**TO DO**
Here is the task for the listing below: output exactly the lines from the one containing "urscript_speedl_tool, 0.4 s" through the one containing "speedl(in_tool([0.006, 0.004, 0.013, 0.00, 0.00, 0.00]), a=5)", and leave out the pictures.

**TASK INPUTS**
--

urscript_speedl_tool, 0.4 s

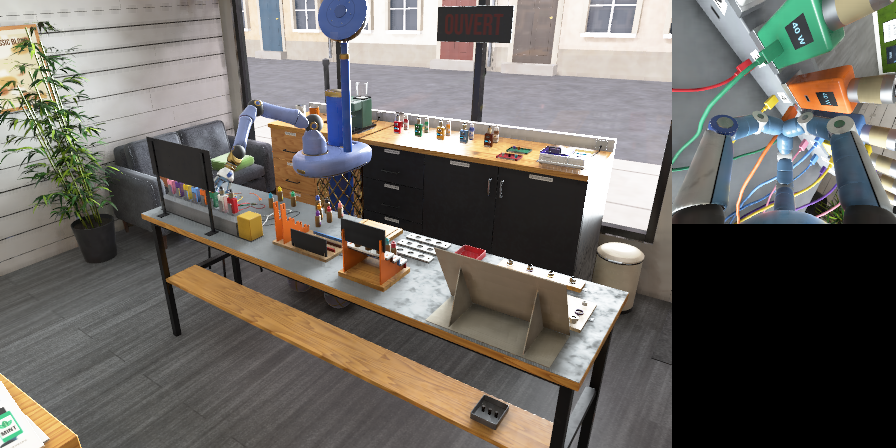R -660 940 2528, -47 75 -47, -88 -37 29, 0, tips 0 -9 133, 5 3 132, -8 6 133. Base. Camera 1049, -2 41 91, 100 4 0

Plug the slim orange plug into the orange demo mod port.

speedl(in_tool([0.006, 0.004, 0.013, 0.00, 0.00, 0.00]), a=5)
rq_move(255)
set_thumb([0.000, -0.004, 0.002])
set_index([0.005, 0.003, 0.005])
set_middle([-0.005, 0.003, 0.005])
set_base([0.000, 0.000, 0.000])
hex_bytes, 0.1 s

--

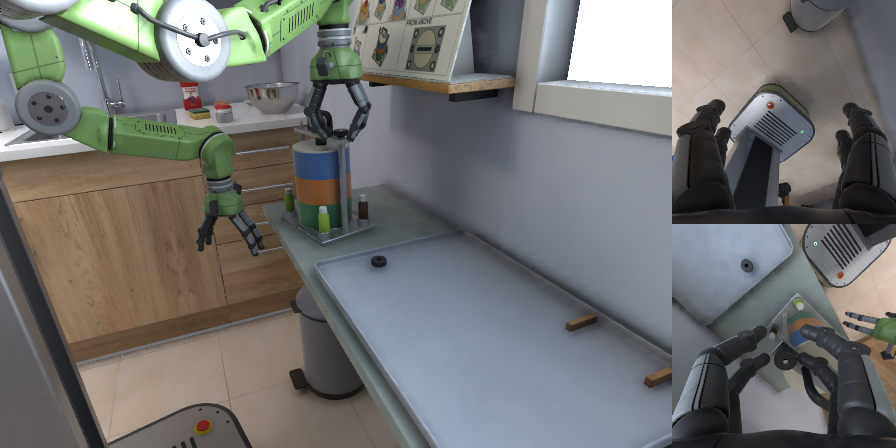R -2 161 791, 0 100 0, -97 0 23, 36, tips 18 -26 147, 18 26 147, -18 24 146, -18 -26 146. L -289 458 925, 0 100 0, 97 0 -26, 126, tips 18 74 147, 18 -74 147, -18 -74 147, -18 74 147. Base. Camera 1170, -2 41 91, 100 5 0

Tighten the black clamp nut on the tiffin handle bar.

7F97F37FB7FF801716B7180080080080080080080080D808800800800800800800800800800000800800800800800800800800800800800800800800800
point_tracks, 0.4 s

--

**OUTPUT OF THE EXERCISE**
urscript_speedl_tool, 0.4 s

R -660 940 2528, -47 75 -47, -88 -37 29, 0, tips 0 -9 133, 5 3 132, -8 6 133. Base. Camera 1049, -2 41 91, 100 4 0

Plug the slim orange plug into the orange demo mod port.

speedl(in_tool([0.006, 0.004, 0.013, 0.00, 0.00, 0.00]), a=5)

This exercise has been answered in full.